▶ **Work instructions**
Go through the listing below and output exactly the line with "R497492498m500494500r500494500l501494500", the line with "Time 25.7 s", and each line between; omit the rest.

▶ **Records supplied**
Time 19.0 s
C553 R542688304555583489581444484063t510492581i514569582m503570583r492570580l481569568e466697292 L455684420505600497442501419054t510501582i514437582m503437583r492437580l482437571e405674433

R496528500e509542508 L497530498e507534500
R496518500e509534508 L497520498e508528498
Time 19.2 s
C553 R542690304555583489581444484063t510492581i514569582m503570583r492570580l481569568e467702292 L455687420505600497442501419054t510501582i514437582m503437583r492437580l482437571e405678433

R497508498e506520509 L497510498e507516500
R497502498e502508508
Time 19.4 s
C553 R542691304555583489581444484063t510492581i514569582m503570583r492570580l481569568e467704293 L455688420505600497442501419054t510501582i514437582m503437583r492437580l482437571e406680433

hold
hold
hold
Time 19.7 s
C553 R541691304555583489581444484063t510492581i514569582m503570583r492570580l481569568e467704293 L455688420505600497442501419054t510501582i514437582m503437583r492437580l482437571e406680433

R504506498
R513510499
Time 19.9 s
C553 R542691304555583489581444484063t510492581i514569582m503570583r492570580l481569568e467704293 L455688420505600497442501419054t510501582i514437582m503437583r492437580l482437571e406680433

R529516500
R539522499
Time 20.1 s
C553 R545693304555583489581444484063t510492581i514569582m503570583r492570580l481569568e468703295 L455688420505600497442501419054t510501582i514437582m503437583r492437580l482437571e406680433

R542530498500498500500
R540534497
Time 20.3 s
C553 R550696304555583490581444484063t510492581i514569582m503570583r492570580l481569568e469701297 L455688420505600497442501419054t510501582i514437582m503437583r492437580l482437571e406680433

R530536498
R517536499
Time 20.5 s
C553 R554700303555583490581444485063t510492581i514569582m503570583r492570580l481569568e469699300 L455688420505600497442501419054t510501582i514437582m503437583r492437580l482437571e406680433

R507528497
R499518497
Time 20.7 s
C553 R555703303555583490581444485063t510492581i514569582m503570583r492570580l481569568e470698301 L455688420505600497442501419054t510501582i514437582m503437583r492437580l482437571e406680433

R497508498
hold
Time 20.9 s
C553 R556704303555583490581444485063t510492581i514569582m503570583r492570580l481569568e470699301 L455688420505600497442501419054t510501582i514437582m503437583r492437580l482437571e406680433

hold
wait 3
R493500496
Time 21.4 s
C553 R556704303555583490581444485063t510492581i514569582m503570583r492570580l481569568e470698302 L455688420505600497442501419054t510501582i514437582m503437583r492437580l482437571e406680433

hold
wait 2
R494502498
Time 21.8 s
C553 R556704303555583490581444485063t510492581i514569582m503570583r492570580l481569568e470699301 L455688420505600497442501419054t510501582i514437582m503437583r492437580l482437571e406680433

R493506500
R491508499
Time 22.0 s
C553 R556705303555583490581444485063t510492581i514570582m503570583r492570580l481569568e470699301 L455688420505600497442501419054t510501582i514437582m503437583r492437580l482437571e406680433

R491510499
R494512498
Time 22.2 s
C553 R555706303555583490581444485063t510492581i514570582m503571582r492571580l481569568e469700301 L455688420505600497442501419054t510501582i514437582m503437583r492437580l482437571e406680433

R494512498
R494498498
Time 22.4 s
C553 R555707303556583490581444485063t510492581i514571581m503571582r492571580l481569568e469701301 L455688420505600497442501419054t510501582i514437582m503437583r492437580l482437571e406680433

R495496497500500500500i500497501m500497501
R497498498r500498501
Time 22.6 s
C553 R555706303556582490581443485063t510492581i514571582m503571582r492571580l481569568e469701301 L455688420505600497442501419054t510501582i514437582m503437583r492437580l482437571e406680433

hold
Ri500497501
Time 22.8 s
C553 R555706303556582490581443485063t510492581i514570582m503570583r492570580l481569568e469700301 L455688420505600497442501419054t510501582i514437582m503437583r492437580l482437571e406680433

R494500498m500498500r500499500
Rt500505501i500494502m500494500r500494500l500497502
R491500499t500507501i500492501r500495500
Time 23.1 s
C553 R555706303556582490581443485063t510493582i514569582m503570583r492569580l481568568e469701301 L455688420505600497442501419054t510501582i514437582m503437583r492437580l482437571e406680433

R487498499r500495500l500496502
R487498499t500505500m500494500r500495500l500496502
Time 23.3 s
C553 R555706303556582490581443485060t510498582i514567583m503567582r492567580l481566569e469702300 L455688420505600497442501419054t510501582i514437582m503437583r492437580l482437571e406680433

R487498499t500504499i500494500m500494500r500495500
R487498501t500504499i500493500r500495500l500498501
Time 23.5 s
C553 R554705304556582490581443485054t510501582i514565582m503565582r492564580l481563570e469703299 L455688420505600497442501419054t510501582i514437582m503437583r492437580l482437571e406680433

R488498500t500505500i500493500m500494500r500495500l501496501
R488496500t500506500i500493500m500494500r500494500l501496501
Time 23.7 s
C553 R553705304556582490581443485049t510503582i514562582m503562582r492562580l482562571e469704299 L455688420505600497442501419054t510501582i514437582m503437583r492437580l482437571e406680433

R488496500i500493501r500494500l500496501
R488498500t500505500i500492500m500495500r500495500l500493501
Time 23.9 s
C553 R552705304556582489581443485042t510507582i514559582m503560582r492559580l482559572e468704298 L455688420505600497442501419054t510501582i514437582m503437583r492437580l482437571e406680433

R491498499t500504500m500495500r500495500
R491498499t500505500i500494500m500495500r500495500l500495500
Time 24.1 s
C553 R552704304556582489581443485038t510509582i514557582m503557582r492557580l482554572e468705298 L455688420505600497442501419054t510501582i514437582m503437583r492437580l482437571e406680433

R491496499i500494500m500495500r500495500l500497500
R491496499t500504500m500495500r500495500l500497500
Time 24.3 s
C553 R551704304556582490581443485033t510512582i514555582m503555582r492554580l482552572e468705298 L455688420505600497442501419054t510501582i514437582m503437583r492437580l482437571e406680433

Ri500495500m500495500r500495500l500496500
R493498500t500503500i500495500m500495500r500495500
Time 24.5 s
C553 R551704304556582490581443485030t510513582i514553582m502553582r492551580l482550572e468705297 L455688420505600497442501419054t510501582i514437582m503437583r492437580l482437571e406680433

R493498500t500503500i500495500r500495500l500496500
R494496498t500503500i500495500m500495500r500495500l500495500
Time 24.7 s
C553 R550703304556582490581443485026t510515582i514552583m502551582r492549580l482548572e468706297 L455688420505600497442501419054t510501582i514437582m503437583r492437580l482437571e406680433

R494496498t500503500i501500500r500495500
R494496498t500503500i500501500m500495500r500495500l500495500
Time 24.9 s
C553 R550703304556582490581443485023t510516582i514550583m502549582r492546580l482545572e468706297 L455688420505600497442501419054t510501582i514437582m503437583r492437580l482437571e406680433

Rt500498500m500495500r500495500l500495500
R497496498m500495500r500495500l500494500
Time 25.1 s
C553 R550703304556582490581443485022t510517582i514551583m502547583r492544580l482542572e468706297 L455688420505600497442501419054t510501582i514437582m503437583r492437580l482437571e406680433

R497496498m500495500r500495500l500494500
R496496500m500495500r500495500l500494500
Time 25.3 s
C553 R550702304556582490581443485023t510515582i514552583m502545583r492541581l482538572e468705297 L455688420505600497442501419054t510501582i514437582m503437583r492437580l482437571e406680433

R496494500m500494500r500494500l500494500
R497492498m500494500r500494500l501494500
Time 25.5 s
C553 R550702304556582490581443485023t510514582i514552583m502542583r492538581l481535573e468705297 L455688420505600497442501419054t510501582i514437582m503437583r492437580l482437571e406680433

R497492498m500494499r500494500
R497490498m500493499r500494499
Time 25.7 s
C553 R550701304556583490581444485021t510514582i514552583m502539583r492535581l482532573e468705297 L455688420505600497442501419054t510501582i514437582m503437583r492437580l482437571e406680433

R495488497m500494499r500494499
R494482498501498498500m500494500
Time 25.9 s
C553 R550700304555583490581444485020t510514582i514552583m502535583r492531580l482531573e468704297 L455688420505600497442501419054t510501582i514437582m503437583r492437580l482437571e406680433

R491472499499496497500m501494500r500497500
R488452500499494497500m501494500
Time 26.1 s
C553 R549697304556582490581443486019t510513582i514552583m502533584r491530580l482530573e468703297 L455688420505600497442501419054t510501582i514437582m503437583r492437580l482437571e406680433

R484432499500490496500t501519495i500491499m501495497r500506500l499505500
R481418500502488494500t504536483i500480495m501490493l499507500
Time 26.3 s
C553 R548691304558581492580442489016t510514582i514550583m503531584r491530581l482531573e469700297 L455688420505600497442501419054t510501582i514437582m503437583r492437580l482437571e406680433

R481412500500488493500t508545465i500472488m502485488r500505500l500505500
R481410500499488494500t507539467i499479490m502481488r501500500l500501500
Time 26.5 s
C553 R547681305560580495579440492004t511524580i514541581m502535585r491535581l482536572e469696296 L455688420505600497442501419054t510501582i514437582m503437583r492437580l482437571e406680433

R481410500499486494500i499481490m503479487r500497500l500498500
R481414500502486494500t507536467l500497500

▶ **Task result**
R497492498m500494500r500494500l501494500
Time 25.5 s
C553 R550702304556582490581443485023t510514582i514552583m502542583r492538581l481535573e468705297 L455688420505600497442501419054t510501582i514437582m503437583r492437580l482437571e406680433

R497492498m500494499r500494500
R497490498m500493499r500494499
Time 25.7 s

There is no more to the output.